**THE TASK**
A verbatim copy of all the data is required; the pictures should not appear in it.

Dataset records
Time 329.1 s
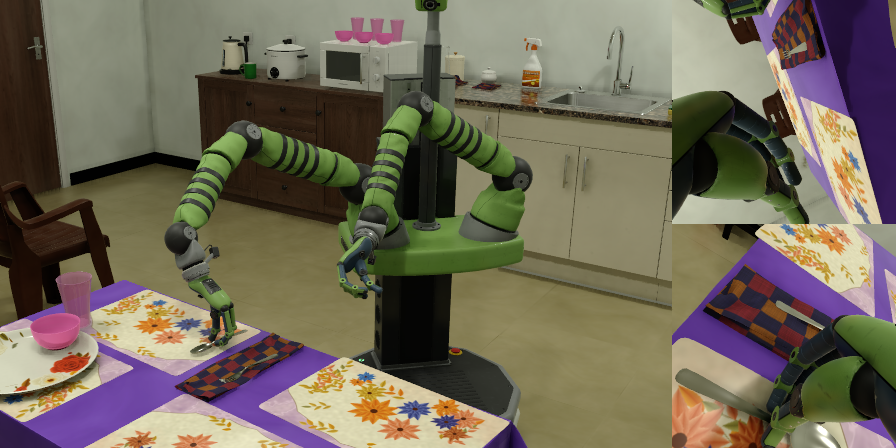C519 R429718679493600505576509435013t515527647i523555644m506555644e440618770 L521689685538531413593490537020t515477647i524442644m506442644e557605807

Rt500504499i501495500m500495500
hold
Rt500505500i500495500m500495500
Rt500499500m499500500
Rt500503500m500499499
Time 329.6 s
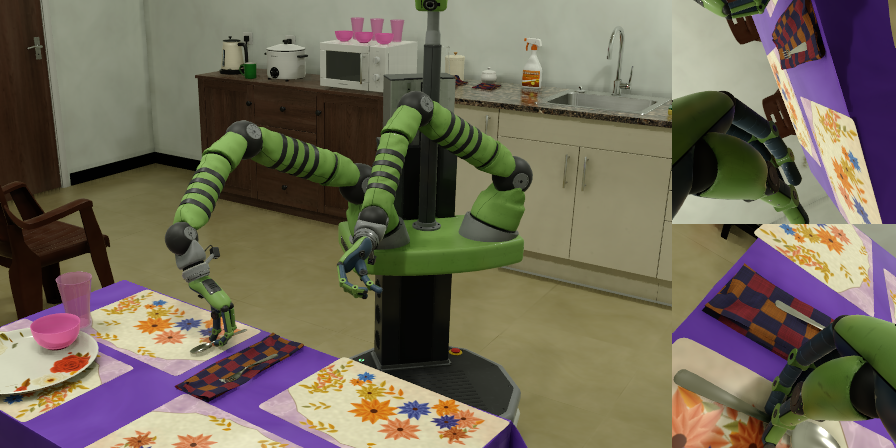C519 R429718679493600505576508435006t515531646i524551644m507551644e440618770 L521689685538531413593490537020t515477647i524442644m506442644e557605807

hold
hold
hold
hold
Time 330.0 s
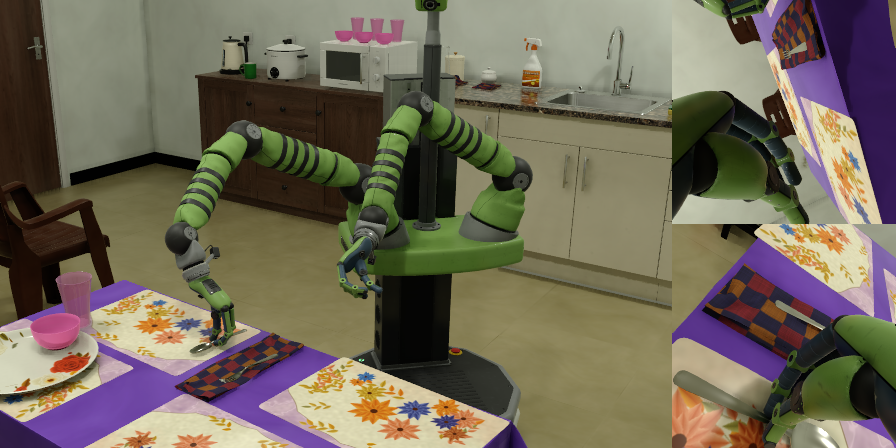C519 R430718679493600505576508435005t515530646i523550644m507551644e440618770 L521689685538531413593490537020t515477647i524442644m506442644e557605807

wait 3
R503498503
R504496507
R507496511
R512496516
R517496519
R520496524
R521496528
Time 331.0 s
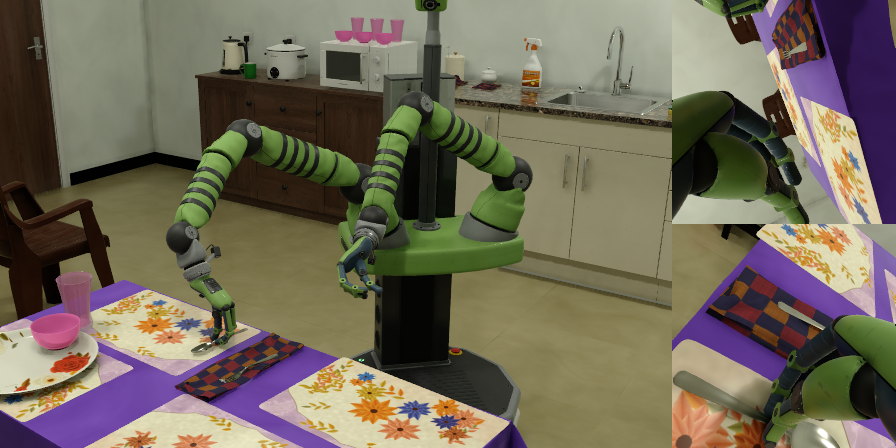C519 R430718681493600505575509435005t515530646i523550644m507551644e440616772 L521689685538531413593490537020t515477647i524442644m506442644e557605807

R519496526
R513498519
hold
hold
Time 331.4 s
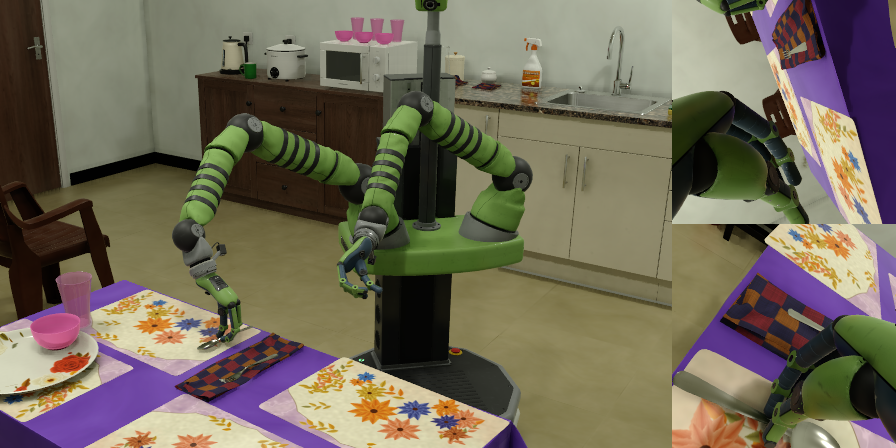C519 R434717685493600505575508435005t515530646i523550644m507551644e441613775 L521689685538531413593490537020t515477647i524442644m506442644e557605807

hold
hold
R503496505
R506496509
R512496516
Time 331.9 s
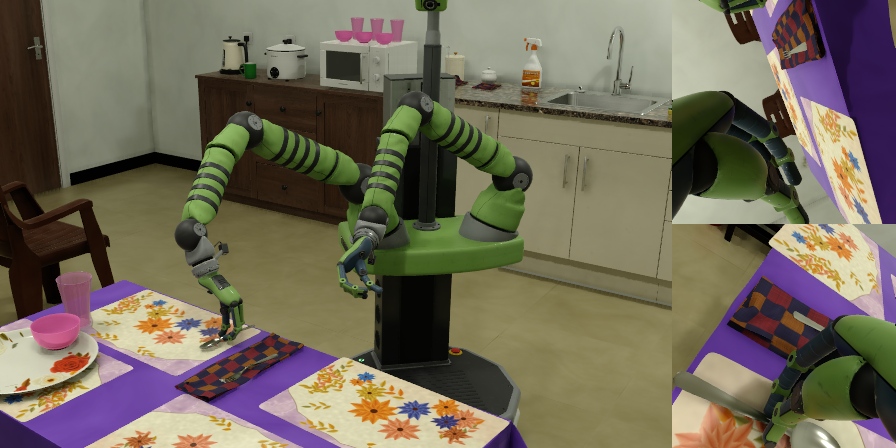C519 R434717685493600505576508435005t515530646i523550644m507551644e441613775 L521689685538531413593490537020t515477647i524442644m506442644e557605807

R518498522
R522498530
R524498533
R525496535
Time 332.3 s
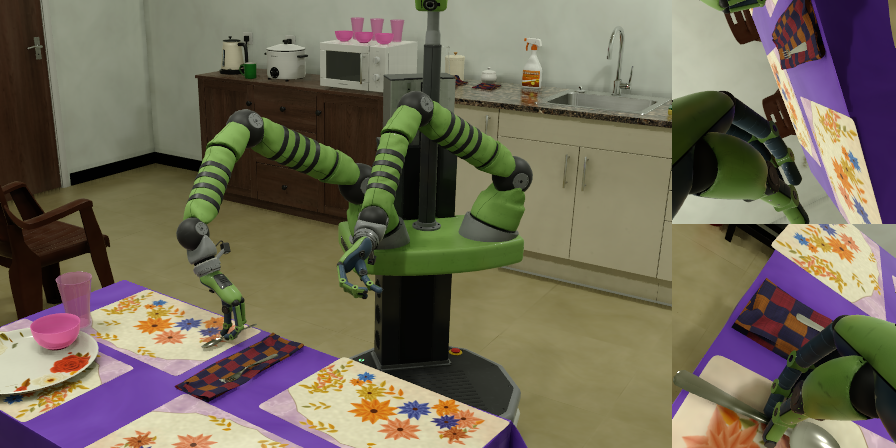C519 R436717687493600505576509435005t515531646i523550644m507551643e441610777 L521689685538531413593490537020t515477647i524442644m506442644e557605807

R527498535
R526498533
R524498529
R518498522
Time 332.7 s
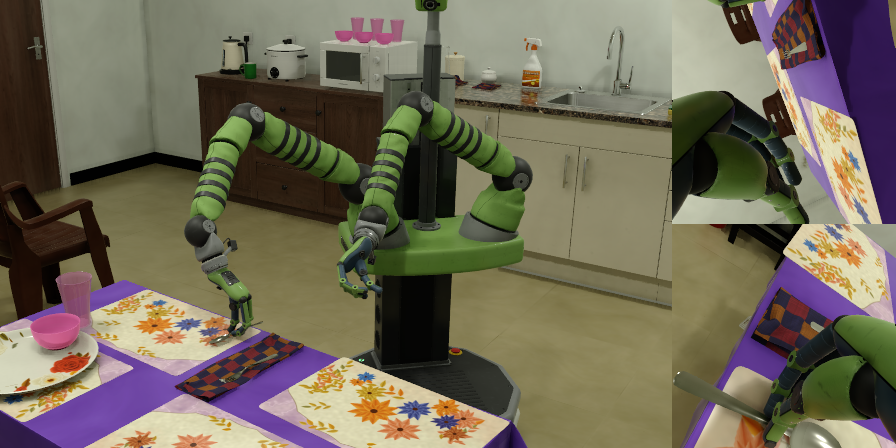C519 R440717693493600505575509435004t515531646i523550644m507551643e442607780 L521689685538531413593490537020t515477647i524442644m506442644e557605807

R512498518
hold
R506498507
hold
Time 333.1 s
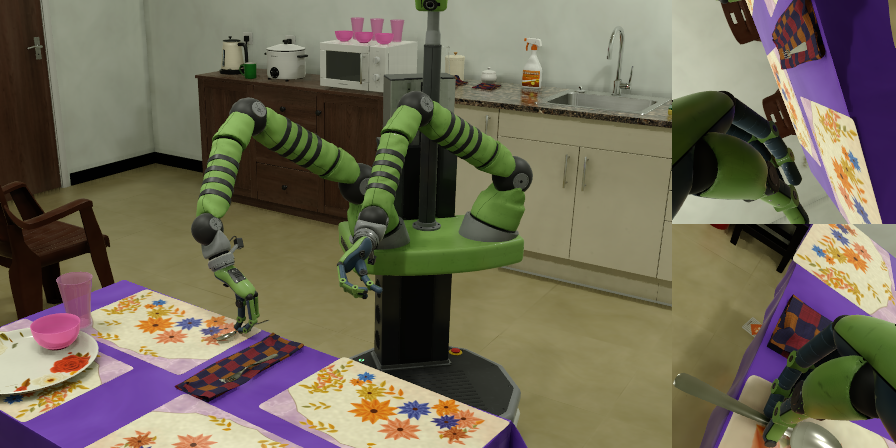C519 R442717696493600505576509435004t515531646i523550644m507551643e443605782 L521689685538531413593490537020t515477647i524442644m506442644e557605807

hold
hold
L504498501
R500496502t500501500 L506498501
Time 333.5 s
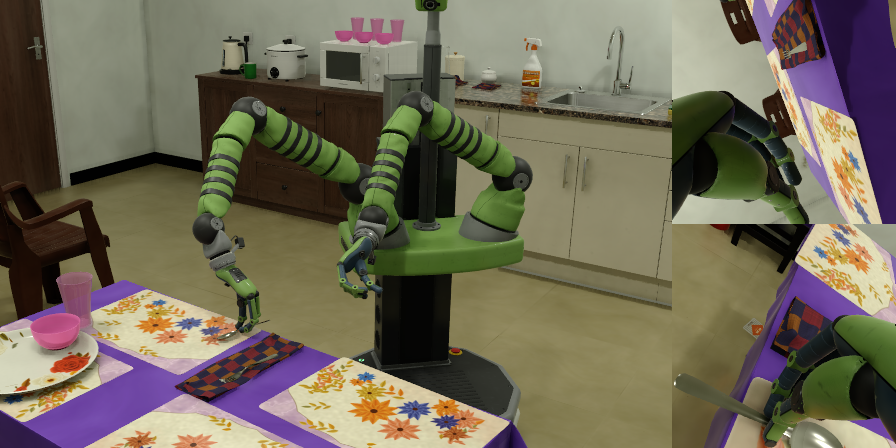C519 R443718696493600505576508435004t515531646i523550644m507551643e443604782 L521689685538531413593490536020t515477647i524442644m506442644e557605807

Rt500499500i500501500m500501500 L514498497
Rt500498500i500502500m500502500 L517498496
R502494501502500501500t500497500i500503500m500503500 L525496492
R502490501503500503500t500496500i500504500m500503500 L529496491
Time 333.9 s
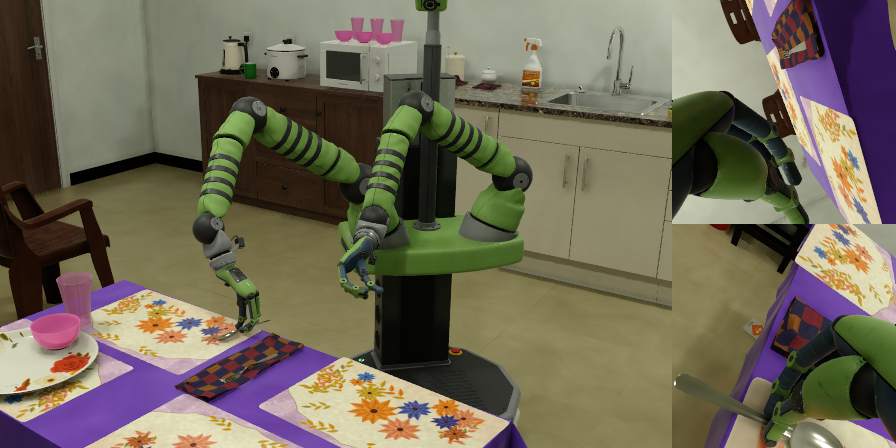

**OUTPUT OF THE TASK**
Time 329.1 s
C519 R429718679493600505576509435013t515527647i523555644m506555644e440618770 L521689685538531413593490537020t515477647i524442644m506442644e557605807

Rt500504499i501495500m500495500
hold
Rt500505500i500495500m500495500
Rt500499500m499500500
Rt500503500m500499499
Time 329.6 s
C519 R429718679493600505576508435006t515531646i524551644m507551644e440618770 L521689685538531413593490537020t515477647i524442644m506442644e557605807

hold
hold
hold
hold
Time 330.0 s
C519 R430718679493600505576508435005t515530646i523550644m507551644e440618770 L521689685538531413593490537020t515477647i524442644m506442644e557605807

wait 3
R503498503
R504496507
R507496511
R512496516
R517496519
R520496524
R521496528
Time 331.0 s
C519 R430718681493600505575509435005t515530646i523550644m507551644e440616772 L521689685538531413593490537020t515477647i524442644m506442644e557605807

R519496526
R513498519
hold
hold
Time 331.4 s
C519 R434717685493600505575508435005t515530646i523550644m507551644e441613775 L521689685538531413593490537020t515477647i524442644m506442644e557605807

hold
hold
R503496505
R506496509
R512496516
Time 331.9 s
C519 R434717685493600505576508435005t515530646i523550644m507551644e441613775 L521689685538531413593490537020t515477647i524442644m506442644e557605807

R518498522
R522498530
R524498533
R525496535
Time 332.3 s
C519 R436717687493600505576509435005t515531646i523550644m507551643e441610777 L521689685538531413593490537020t515477647i524442644m506442644e557605807

R527498535
R526498533
R524498529
R518498522
Time 332.7 s
C519 R440717693493600505575509435004t515531646i523550644m507551643e442607780 L521689685538531413593490537020t515477647i524442644m506442644e557605807

R512498518
hold
R506498507
hold
Time 333.1 s
C519 R442717696493600505576509435004t515531646i523550644m507551643e443605782 L521689685538531413593490537020t515477647i524442644m506442644e557605807

hold
hold
L504498501
R500496502t500501500 L506498501
Time 333.5 s
C519 R443718696493600505576508435004t515531646i523550644m507551643e443604782 L521689685538531413593490536020t515477647i524442644m506442644e557605807

Rt500499500i500501500m500501500 L514498497
Rt500498500i500502500m500502500 L517498496
R502494501502500501500t500497500i500503500m500503500 L525496492
R502490501503500503500t500496500i500504500m500503500 L529496491
Time 333.9 s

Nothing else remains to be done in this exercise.